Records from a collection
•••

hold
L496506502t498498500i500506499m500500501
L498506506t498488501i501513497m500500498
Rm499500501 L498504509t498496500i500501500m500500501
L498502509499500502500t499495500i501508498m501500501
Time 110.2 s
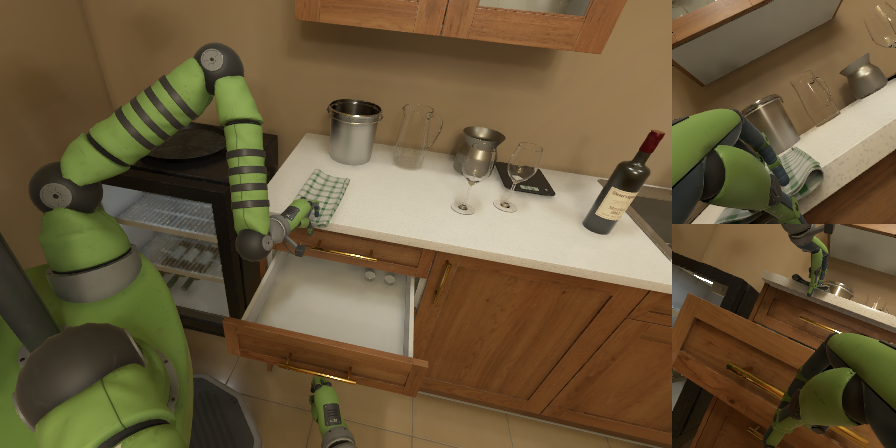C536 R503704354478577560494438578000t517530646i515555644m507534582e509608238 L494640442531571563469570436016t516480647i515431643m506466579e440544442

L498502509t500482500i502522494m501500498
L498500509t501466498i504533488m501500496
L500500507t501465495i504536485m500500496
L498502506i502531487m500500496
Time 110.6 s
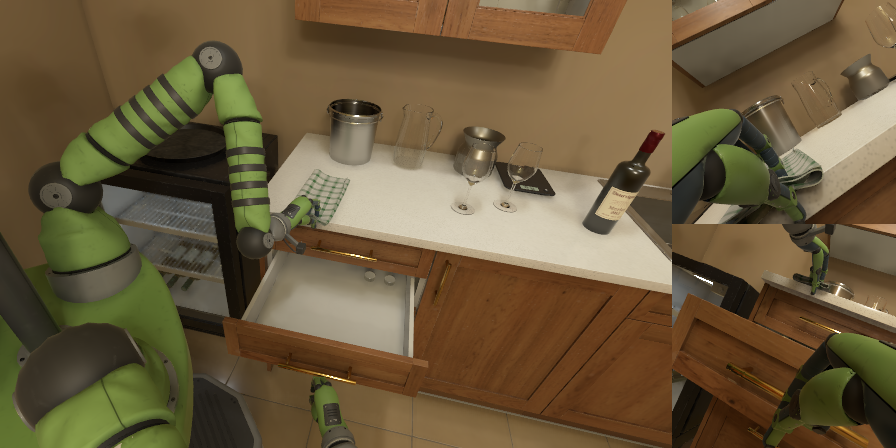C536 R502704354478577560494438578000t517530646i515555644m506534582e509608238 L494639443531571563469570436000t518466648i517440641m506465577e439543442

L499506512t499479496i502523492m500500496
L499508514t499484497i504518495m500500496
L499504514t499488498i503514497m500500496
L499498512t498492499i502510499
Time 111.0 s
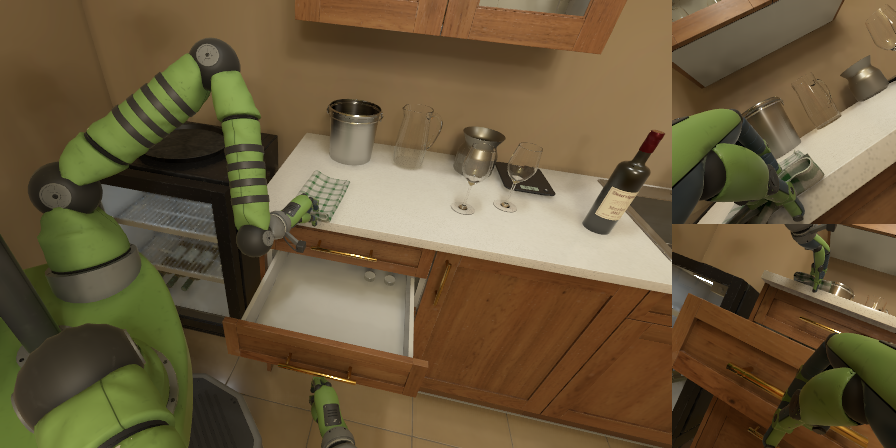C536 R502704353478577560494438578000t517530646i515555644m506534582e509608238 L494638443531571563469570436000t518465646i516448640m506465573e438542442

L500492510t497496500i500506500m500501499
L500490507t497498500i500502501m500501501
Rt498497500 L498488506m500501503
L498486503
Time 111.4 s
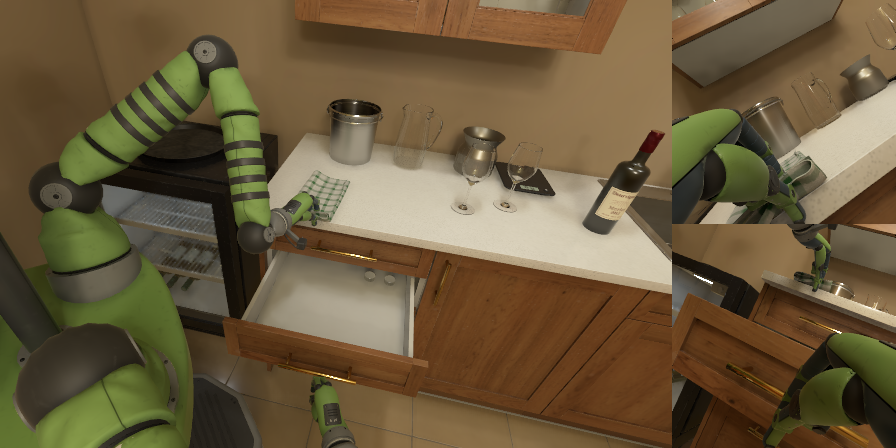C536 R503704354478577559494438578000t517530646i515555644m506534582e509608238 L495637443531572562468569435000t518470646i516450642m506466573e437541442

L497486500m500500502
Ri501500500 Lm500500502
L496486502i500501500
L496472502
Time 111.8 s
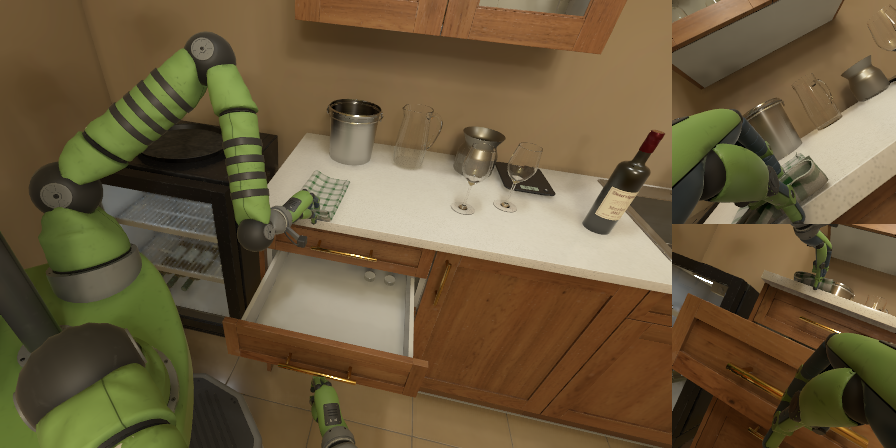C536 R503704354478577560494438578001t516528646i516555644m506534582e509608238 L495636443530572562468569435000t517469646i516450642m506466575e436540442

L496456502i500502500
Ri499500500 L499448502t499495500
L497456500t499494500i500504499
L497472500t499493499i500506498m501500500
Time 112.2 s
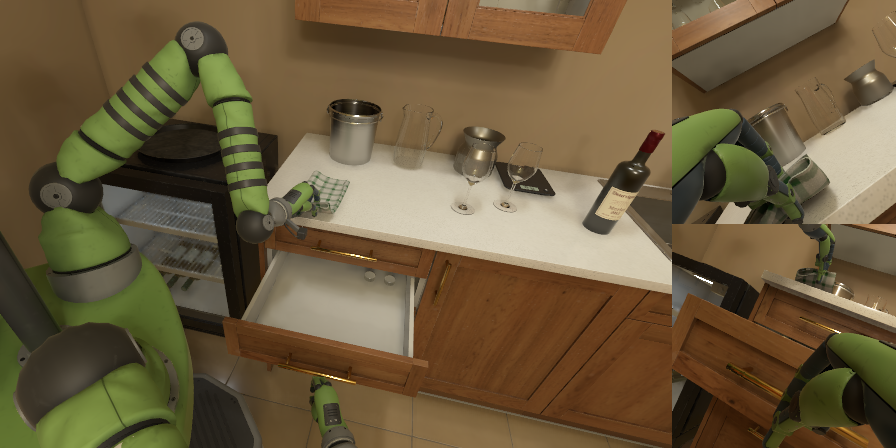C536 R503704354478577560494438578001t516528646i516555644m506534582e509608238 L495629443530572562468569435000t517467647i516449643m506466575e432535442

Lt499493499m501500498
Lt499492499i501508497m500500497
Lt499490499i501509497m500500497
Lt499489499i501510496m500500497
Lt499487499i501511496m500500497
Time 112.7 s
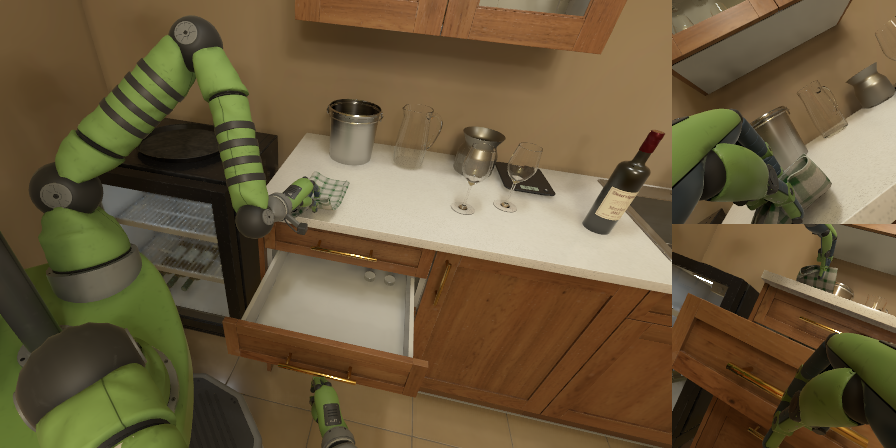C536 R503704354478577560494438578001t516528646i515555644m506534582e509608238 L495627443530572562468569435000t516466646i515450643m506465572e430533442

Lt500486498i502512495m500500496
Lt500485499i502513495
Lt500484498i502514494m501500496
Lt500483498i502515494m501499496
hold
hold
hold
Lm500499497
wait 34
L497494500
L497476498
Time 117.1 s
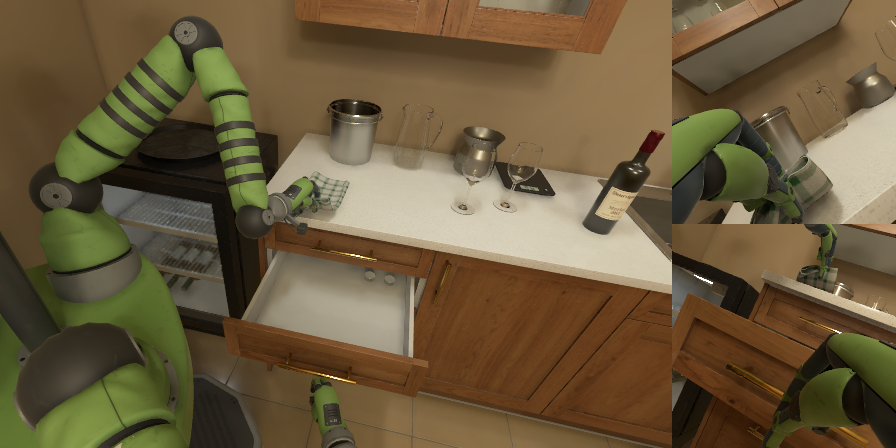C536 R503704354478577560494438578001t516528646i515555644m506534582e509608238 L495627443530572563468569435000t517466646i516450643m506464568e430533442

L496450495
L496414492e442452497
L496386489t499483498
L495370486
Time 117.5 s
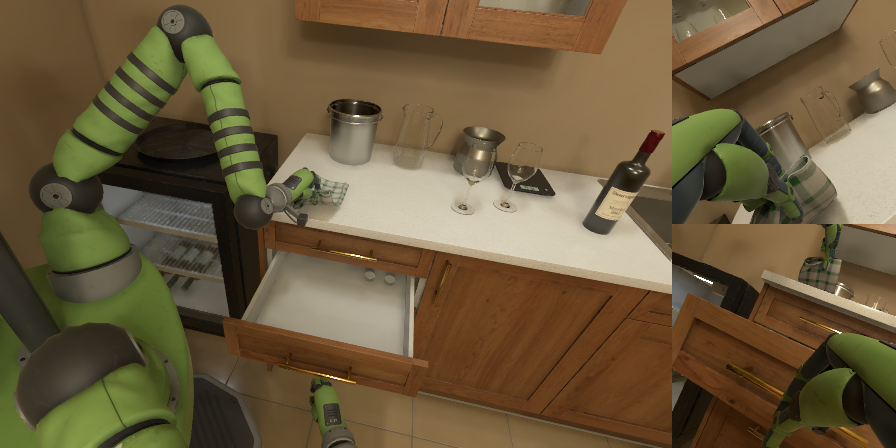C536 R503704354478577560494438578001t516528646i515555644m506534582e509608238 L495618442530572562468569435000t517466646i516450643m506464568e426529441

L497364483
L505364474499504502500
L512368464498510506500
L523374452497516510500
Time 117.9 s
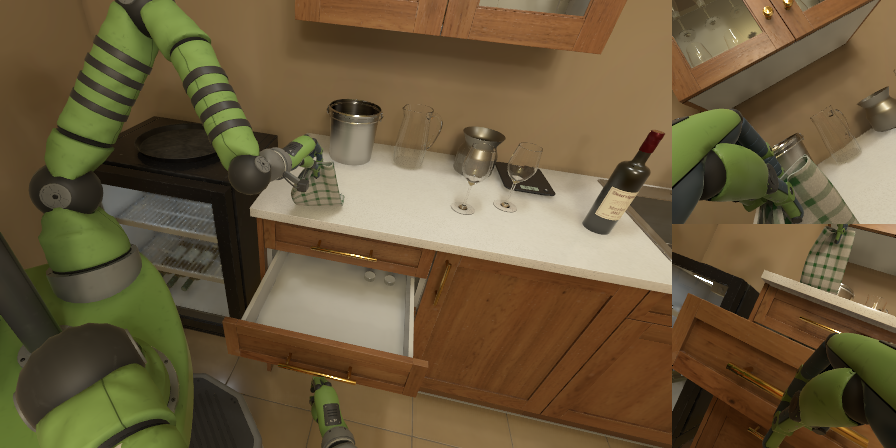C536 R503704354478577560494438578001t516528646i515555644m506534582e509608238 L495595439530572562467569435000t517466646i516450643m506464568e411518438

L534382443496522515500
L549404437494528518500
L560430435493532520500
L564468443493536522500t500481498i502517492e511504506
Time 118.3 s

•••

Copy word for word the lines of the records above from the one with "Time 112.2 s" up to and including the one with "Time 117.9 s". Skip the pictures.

Time 112.2 s
C536 R503704354478577560494438578001t516528646i516555644m506534582e509608238 L495629443530572562468569435000t517467647i516449643m506466575e432535442

Lt499493499m501500498
Lt499492499i501508497m500500497
Lt499490499i501509497m500500497
Lt499489499i501510496m500500497
Lt499487499i501511496m500500497
Time 112.7 s
C536 R503704354478577560494438578001t516528646i515555644m506534582e509608238 L495627443530572562468569435000t516466646i515450643m506465572e430533442

Lt500486498i502512495m500500496
Lt500485499i502513495
Lt500484498i502514494m501500496
Lt500483498i502515494m501499496
hold
hold
hold
Lm500499497
wait 34
L497494500
L497476498
Time 117.1 s
C536 R503704354478577560494438578001t516528646i515555644m506534582e509608238 L495627443530572563468569435000t517466646i516450643m506464568e430533442

L496450495
L496414492e442452497
L496386489t499483498
L495370486
Time 117.5 s
C536 R503704354478577560494438578001t516528646i515555644m506534582e509608238 L495618442530572562468569435000t517466646i516450643m506464568e426529441

L497364483
L505364474499504502500
L512368464498510506500
L523374452497516510500
Time 117.9 s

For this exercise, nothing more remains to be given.